[Moved]: CS Stage with current-source Load

[anhnha]

I am having a problem understanding CS stage with current-source load in Design of Analog CMOS Integrated Circuits by Razavi.
This is a sentence from the book:

"We should remark that the output bias voltage of the circuit in Fig. 3.1.4 is not well-defined."
Could you explain it in detail?

 

[SpiritMicro]

I try to make you understand
"We should remark that the output bias voltage of the circuit in Fig. 3.1.4 is not well-defined."
this means that the output of the node Vout can not be easily determined .for example
if the dc value of Vout is in the range of Vsatm1<Vout<Vdd-(|Vsatm2|).both the M1 and M2 in the saturation region
also since the gain of the CS is so large, that you alawys don't exactly know where Vout is unless using feedback

 

[arya.jagadeesh]

mosfet is voltage controlled current source...

so situation here is like you have two current sources in series...if you write kcl...some of entering cuurents at particular node is equal to sum of leaving currents..will be true only if values of current sources in series are equal..suppose if lower current source is higher than upper one...you are taking more charges from lower current source and voltage will become negative...if upper current source is higher than lower one...you are putting more charges and voltage becomes high...

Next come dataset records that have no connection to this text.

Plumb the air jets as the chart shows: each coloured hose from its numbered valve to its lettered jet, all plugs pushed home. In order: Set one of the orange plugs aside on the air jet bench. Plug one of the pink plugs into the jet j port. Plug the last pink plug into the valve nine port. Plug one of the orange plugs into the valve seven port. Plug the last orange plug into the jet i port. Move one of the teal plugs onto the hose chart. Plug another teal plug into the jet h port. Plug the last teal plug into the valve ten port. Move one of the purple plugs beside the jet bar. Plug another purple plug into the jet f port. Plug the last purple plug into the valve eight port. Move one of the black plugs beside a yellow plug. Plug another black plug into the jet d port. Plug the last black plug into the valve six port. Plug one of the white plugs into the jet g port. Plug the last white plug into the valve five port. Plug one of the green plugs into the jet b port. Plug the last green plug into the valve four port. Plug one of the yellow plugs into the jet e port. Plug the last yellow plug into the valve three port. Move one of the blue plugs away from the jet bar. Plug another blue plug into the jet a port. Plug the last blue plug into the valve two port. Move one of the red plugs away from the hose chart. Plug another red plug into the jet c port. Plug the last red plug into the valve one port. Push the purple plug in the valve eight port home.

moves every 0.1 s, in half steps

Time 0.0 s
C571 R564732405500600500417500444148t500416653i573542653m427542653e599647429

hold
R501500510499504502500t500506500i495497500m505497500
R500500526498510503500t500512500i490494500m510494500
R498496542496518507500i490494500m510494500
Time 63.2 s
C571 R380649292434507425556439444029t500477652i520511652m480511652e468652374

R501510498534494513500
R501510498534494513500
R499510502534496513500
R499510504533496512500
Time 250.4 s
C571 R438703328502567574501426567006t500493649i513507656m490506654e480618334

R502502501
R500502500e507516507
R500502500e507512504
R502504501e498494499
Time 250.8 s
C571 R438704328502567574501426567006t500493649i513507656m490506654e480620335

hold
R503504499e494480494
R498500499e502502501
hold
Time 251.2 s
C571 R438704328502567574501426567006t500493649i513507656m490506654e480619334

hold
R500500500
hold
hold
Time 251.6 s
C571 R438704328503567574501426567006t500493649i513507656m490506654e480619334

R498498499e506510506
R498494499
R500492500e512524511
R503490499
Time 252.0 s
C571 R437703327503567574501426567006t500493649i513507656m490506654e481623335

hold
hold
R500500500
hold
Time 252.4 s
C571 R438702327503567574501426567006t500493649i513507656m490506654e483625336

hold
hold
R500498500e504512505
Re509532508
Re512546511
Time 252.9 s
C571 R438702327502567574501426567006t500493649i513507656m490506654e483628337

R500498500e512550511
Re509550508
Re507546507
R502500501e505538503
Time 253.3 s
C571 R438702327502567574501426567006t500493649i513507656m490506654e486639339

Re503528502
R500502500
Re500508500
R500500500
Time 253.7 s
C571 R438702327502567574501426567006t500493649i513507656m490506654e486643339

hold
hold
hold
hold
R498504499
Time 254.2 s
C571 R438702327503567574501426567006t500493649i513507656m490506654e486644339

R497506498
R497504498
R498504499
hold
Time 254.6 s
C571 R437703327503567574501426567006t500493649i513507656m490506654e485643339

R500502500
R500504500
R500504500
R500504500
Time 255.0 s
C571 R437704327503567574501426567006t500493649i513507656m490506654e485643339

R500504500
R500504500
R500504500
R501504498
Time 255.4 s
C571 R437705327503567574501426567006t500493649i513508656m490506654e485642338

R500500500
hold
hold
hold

now coming to circuit ...at particular temperature and corner this circuit will work..but with varying temp and corner vt ,gm etc will change ultimately resulting in change in current..it happens that this change is not same in both current sources so..voltages at the output becomes either very high or negative...so we say voltages is not well defined..to control these kind of nodes(high impedance nodes) you need some feed back loop

 

[anhnha]

Thank you.
Sorry but I couldn't understand the answer.

 

[anhnha]

CS Stage with current-source Load: large signal analysis

Could anyone help me do the large signal analysis for the circuit below?
I want to hand plot Vout vs Vin.

 

[buffallo]

Hi,

you may also consider this circuit as a 'current comparator'.
Esentially, the Vout vs Vin plot will be really similar to that of an inverter, but the triggering voltage will be shifted (determined by the sizes of the devices and the bias voltage of M2).
Really, the output is High impedance and the exact voltage will be hard to be defined.

For the small analysis itself, I think it should be something like:
Vout = Vin*gm_m1 * gds_m2

Since gds tends to be big, the gain of the circuit will be big. This means that the output is very sensitive to
small variations of every parameter, making it somewhat not useful for manufacturing (without feedback).